Venturing outdoors on your own can be a liberating experience, albeit a daunting one at first. In light of the current pandemic and restrictions on indoor activities, many of us are continuing to turn to the outdoors for tranquil escapes, despite the increasingly frigid winter temperatures. Whether you’re finally venturing out alone because you’ve always been curious about going solo, or because your buddy ditched at the last minute, you’ll discover that there’s a huge sense of accomplishment in experiencing the outdoors by yourself. The key to mitigating those fears of hiking, snowshoeing, or camping alone is to show up prepared.
Let Someone Know
When you’re exploring alone it’s important to let someone you trust know where you are. Draw up an itinerary and fill in as many details as possible, including which trail you’re taking, which path you plan to follow if there’s a fork in the trail, and the name of the campsite you plan on staying at. Check in with this person while you still have a cell signal, and let them know when you plan on contacting them again. In your itinerary, detail a plan of action that lets this person know what to do and who to contact if you fail to check in at the expected time.

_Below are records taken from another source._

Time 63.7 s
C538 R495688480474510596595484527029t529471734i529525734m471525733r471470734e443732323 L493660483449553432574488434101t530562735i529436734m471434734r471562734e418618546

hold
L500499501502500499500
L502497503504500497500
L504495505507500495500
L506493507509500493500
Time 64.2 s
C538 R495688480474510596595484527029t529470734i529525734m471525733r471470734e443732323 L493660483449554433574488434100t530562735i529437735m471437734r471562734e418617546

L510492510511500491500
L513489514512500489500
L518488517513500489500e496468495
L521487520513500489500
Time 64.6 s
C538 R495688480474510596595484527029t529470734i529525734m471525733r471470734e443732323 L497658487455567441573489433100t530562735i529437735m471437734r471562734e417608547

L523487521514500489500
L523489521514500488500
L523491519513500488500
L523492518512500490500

Even if you’re more of a go-with-the-flow type of outdoor adventurer and prefer to drive until you find a campsite, provide as many details as possible by letting this person know what road you plan to end up on.
Don’t Push It
Don’t make your first solo outdoor adventure about pushing your limits by exploring new trails and uncharted territory. Focus instead on making the experience a relaxing one, even if it means exploring a trail you already know, or camping at a site that you’ve already been to. Do extensive research and equip yourself with an offline navigation app like MAPS.ME if you’re keen on checking out a new area, and check in at the park’s welcome center for a paper map for backup. Stay on well-marked trails where there are going to be other hikers around. As you make your way up the mountain, you can make conversation with hikers coming down about the conditions up ahead if you need guidance.
Make Yourself Known
If you're solo camping for the first time, consider sticking to larger campgrounds at the national parks where there are ranger stations. It’s a good idea to introduce yourself to them so they’re aware of who you are and where you’re staying. Park rangers can also give you the most up-to-date information on the day’s conditions so you can best judge which area of the park to explore. When you’re alone, it’s important to make noise when you’re hiking in the woods so animals know you’re coming and will be less likely to make an appearance. Keep your keys in your pocket so they jangle, or strap a set of bear bells to your backpack to warn animals of your presence. Don’t shy away from sleeping in your car at the campsite, especially if you’re a little nervous about wildlife encounters in the middle of the night.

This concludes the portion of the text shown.